4.27.2009

Left behind...thank God.

Incidentally, just to prove why I'm glad I'm not going to Huntsville, here's a letter to demonstrate what I'm leaving behind there:


I have no intention of beleiving in your lies ever again. And I wont allow myself to be subject to your mood swings. I dont expect you to apologize or anythign else for that matter. If you understood why you do thew things you do then you wouldnt have done them. Yes, I am bitter. I have a right to be and I will be. I would have done anythign you asked if only you could have treated me right and you couldnt. You were too busy being hormonal, between meds, injured, or just plain bitchy and tired for no other reason than because you were tired. I hope there is somsoen that can be with you for all of you versions of  you and I hope that you are happy. There was evena time where I would have done anythign to help you be happy even at my own expence. I never wanted to love anyone again and youve reminded me why. Thank you.

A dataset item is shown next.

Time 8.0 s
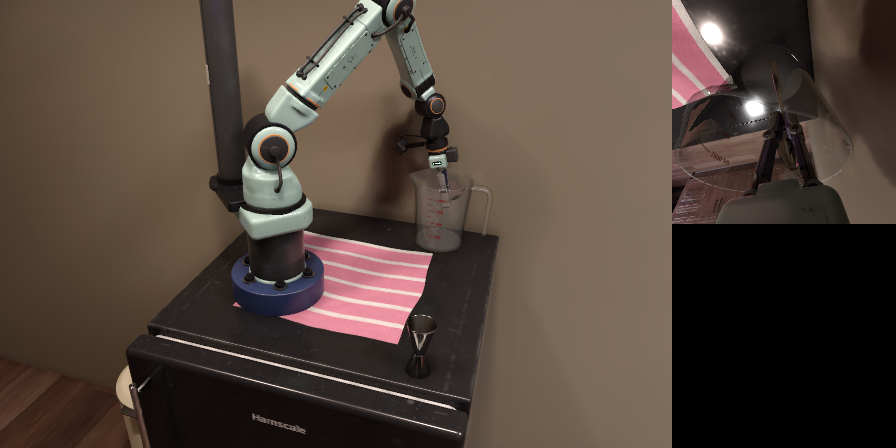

For the record, I don't know most of what he's talking about.  This guy likes to fight just to fight.  And, you all know I'm a lover, not a fighter.

By the way, this is the guy who left me hanging any time I had a depressive episode - apparently, it cramped his style.

I know, I know - moving up there?  What the hell was I thinking?  Yeah, we all have those moments, right?



So, anyway, ummmm.....thoughts?

1 comment:

ME! said...

um, proof-read or spell check anyone? Was he drunk when I wrote that? yikes. You are better of alone than with someone that is like that- even as a friend. COME ON!!!

I loves ya girlie!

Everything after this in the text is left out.